平原上所有做好閱兵準備的軍隊都行動起來,他們在利維坦指揮車前緩慢行進,步伐整齊劃一。

指揮車頂部的所有人都被堡主們帶領著走到邊緣,俯視正在進行的閱兵儀式。

克萊恩對這場盛大的閱兵非常感興趣,他目光始終盯著指揮車前緩慢行進的軍隊。

克裏德站在兩個堡主身旁,但他完全沒有心情觀賞閱兵儀式,目光始終落在那些沃斯卡尼人身上。

這些人也沒有看閱兵儀式,那連長和他的士兵們一起站在原地,麵無表情紋絲不動仿佛是一群雕像而非活人。

時間一分一秒的流逝著,搭載著沃斯卡尼鐵騎兵全員的幾艘運輸艦逐漸降落在平原上,然後上百萬人邁著整齊劃一的步伐走出運輸艦來到平原上。

馬魯斯和卡爾維恩注視著運輸艦那裏的情況,對沃斯卡尼鐵騎兵讚不絕口。

從始至終克裏德都盯著對麵的連長以及他的士兵們,雙手背在身後,做好隨時拔槍開戰的準備。

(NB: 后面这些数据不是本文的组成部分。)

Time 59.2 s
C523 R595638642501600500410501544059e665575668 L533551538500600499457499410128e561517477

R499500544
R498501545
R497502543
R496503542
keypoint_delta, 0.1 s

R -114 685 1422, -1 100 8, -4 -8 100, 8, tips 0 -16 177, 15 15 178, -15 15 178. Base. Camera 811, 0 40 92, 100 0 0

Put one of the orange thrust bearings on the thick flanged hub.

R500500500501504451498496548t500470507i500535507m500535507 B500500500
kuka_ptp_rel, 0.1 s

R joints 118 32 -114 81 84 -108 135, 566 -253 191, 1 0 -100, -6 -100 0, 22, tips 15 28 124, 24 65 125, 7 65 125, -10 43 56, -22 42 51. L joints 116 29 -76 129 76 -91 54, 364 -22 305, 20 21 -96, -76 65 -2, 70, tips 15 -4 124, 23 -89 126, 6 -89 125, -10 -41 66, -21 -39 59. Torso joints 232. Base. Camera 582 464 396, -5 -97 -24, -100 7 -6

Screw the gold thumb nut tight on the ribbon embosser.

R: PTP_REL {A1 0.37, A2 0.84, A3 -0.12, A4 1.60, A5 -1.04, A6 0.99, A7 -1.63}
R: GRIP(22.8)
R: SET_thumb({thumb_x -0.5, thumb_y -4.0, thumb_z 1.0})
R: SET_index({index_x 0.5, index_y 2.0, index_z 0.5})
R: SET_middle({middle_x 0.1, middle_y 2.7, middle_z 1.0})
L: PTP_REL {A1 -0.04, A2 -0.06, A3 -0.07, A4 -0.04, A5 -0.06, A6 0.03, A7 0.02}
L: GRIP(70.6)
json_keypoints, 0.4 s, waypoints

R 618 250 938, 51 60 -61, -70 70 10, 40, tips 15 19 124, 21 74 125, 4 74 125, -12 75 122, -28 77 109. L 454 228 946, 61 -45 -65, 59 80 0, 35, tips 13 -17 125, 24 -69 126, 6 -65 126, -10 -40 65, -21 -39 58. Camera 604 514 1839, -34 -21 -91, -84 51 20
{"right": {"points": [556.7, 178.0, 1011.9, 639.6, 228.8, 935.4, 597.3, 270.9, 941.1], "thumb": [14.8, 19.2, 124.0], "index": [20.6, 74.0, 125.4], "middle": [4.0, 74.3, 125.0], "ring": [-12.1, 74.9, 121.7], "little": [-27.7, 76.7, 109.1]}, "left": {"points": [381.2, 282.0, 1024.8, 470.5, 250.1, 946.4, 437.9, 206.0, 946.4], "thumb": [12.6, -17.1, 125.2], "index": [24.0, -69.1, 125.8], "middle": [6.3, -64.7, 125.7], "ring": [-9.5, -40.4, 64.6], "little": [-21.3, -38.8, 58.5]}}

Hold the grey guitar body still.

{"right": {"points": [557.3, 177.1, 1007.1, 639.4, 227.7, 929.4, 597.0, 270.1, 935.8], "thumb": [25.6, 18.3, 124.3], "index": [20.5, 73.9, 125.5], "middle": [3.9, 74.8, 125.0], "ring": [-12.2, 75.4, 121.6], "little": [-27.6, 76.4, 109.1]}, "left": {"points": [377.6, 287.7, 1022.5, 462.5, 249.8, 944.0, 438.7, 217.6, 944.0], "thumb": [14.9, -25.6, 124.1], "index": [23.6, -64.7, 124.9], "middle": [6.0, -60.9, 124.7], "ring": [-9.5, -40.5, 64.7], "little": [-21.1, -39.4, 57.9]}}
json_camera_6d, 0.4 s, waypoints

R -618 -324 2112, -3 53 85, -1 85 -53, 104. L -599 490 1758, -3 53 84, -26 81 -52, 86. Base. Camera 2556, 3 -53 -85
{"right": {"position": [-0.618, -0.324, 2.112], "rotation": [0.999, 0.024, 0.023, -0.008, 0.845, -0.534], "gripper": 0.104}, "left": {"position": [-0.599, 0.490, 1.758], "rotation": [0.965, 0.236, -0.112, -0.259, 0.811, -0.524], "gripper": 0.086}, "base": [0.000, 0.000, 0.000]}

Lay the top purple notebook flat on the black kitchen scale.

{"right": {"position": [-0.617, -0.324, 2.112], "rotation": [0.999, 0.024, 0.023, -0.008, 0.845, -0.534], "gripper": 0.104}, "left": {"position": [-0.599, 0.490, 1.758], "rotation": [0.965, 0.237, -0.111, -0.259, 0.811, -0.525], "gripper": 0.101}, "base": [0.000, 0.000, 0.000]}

然而令克裏德感到疑惑的是,那個連長和他的士兵們始終沒有任何反應。

“別傻站著了。”馬魯斯突然轉過頭看向連長,“我命令你過來觀看閱兵。”

“我隻是一名連長。”連長回答道,“我接到的命令是先行一步來到地表,向您匯報整個兵團即將抵達的消息。”

連長的態度令克裏德更加疑惑。

如果這些沃斯卡尼人來到堡主身邊的原因是執行斬首計劃,那剛才堡主發出邀請時就是開始斬首的最好時機,可那個連長卻沒有任何行動。

難道真的是泰隆之主的預言有錯誤?

克裏德思索著,渾身緊繃的肌肉逐漸鬆弛。

“我命令你過來,你想抗拒堡主的命令嗎?”馬魯斯笑道。

“但是堡主……”

“別總是板著,現在不是戰爭時期,趕緊過來。”

“好吧。”

連長十分無奈的答應,他將自己身上的所有武器全部摘下來交給部下,然後才邁步向馬魯斯身旁的空位走去。

克裏德旁觀著這一切,他還沒有完全放鬆警惕,但心裏已經在想著事後讓克萊恩轉告泰隆之主:以後請千萬不要再送預言過來了。

“你覺得這場閱兵怎麽樣?”馬魯斯向連長問。

“我隻是個連長。”連長回答,“我的意見無關緊要。”

“不不不,你的上級能讓你先行一步代表他們很信任你,你應該是個很能幹的年輕軍官,你的意見當然很重要。”馬魯斯說。

“我仍然沒有資格評判這場閱兵儀式,但我可以代表整個沃斯卡尼鐵騎兵感謝您的安排。”

“……”

連長用謙遜和謹慎的態度回應著馬魯斯,他似乎是感覺這種閱兵儀式非常無聊,右手不停擺弄著肩膀上的肩章。

“我年輕時曾受你們兵團的邀請前往工業區檢閱新兵。”馬魯斯回憶著年輕時的事情,“沃斯卡尼人對鋼鐵的喜愛令人驚歎,什麽東西都是鐵做的。”

“是的,包括我們的肩章。”連長點頭附和著。

指揮車頂部除了克裏德以外的所有人都繼續觀看著閱兵。

包括剛剛抵達托優科平原上的沃斯卡尼鐵騎兵們也是一樣,他們排著整齊的隊列,在沒有接到休整命令時絕對不會鬆懈。

馬魯斯的目光從閱兵儀式上轉移到沃斯卡尼鐵騎兵那邊,然後看到有人高舉著旗幟穿行在一個個整齊的方陣中。

由於距離太遠,馬魯斯隻能看到那些旗幟是黑色的,上麵的圖案看不清楚。

沃斯卡尼鐵騎兵的旗幟底色是黑色的嗎?馬魯斯的腦袋裏突然蹦出一個疑問,他將手伸向掛在腰間的望遠鏡。

他的反應被一旁的連長看在眼裏,這名連長仍然麵無表情,隻是眼神變得更加深邃了。

下一秒,連長突然扯下自己的肩章劃開馬魯斯的喉嚨,他的速度快到一直盯著他的克裏德都看不清楚。